One of the best contemporary of the Egyptian cinema
tycoonsherif | Cairo Egypt | 09/21/2000
(5 out of 5 stars)
"This trilogy is one of the best contemporary movies of the last 2 decades....with the very special touch of acclamed director Yousef Chahin.The cast of all 3 movies is great with outstanding preformence the crew is the most respected & professional poeple in the field...Therfore making theese 3 movies a must see & see again for any cinema lover. If u like arabic cinema....u must own it."
A magic carpet ride that is exotic, romantic and realistic
Maeve of Tara | Ireland | 01/01/2005
(5 out of 5 stars)
"For now I can only write a few lines, it's 10.29 PM ET, here in the United States of America, and I am sitting on the threshold awaiting 2005 to enter my life. And yes, this is what I did tonight, instead of going out to celebrate the new year, I stayed home and watched the Alexandria Trilogy, one after the other, 1,2,3.

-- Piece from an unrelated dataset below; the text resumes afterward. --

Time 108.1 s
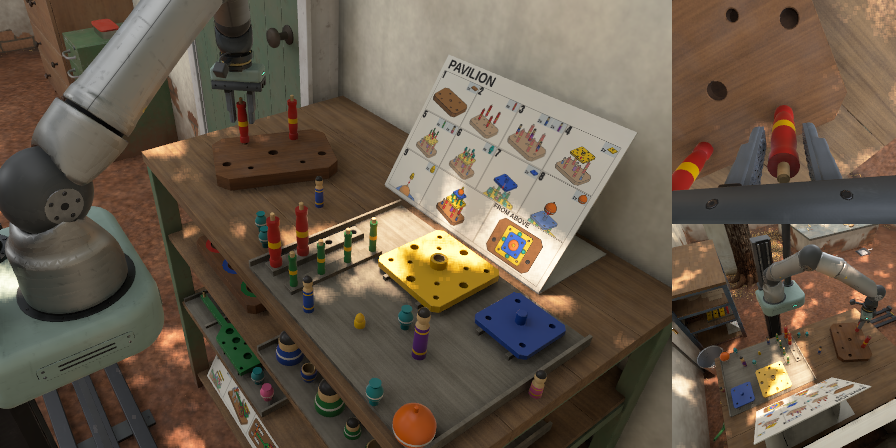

Indeed this is the best, and only way, to watch such a rich, colorful, exotic series. I knew nothing of Youssef Chahine until about ten days or so ago, and am I ever so glad I heeded the reviews here, at amazon, and indulged my whim of renting his Alexandria Trilogy as well as two of his other films. The Trilogy is a keeper and I will purchase it soon, most likely after I finish watching Chahine's next two films, Destiny and The Emigrant. I will return to write a longer review because this series is worth it, and not only because of being exotic and romantic, but also, because it's educative. More of us Americans should watch foreign films... truly today's world is a global village. Happy New Year, y'all! Slainte."